Add whatever vegetables you fancy. Onion (whether, spring, brown, red or even pickled), baby kale, spinach, cherry tomatoes, carrot, broccoli, avocado, rocket are some options. You can add them raw or roast or fry them if you like. Your vegetables can also come from a tin or jar. Things like artichoke hearts, olives, capers and sundried tomatoes work really well and their flavour goes a long way. You can even add some nuts – I love toasted pine nuts, but cashews and almonds are good or just whatever takes your fancy. Don’t forget beans – just rinse and drain and stir them in.
To enhance your salad further, make a simple dressing. Simply combine extra virgin olive oil with your choice of vinegar or lemon juice (or lime). For a salad for two, 2 tablespoons of extra virgin olive oil mixed with 1 tablespoon of vinegar is the quantities you need. You can add spices and herbs, even mustard if you choose. Then stir the dressing into the salad.
Spreads and dips
This is a fun way of eating lunch. Add some crispbread or similar to your lunch box, pop some spread in a container, remember a knife and you’re good to go. Instead of crispbread, you could always make up some polenta. Cook the polenta, pop into a pan and leave it to firm up. Slice it up and serve with your choice of spread or topping. Alternatively you can cut the polenta into fingers and serve them with a dip. Try cutting up some raw vegetables such as carrot and bell pepper. These are perfect with dips along with button mushrooms, cherry tomatoes and radishes.
What works as a dip generally also works well as a spread. Cream cheese is a good choice and can be enhanced with herbs, spices, mustard. I like to blitz up chargrilled peppers and mix them into the cream cheese. You can also blitz up beetroot, artichoke hearts, any type of canned bean or chickpeas. Try adding horseradish sauce and some blue cheese to beetroot – it’s lovely. Raid your pantry and don’t be afraid to experiment.
To add even more variety to your lunch you could add a hard boiled egg, some cubes of cheese, raw nuts, olives, sundried tomatoes or pickles. Grapes also go well, as does dried fruit.
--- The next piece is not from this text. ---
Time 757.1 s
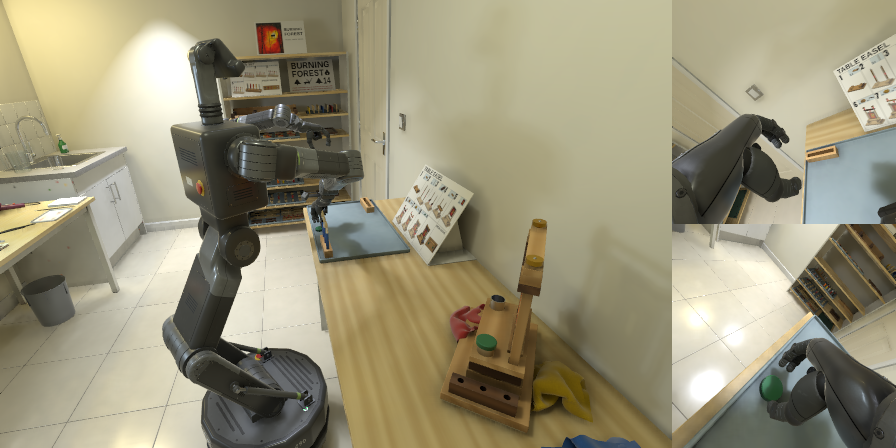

I’ve got a perfect recipe for a vegetable slice. You make it ahead, slice it up and what you don’t use can be popped into the freezer than thawed as needed. You can vary what vegetables you add to it, but the basic recipe remains the same.
Preheat the oven to 180°C/350°F/Gas Mark 4. Grease and line a 30 x 20cm baking tin. In a large bowl, whisk together 4 eggs and ½ cup (125ml) of milk. Beat in ½ cup (75g) of wholemeal self-raising flour and ½ cup (75g) of regular self-raising flour to make a batter.
Finely chop a head of broccoli and ½ cup (25g) of baby spinach. Cube 100g of feta cheese and grate 1 carrot. Stir the vegetables and cheese into the batter. You can vary what you add at this stage. Try diced pepper, onion, corn kernels, spring onions, cauliflower florets, courgette.
Season. Pour into the baking tin and bake for 30 minutes until golden brown and firm.
Leave to cool and remove from the tin. Slice into quarters, then halve each quarter. Place 2 slices into each lunch box, then into the fridge. The rest can be frozen by wrapping each slice in plastic wrap then placing into a container or freezer bag, then popping into the freezer.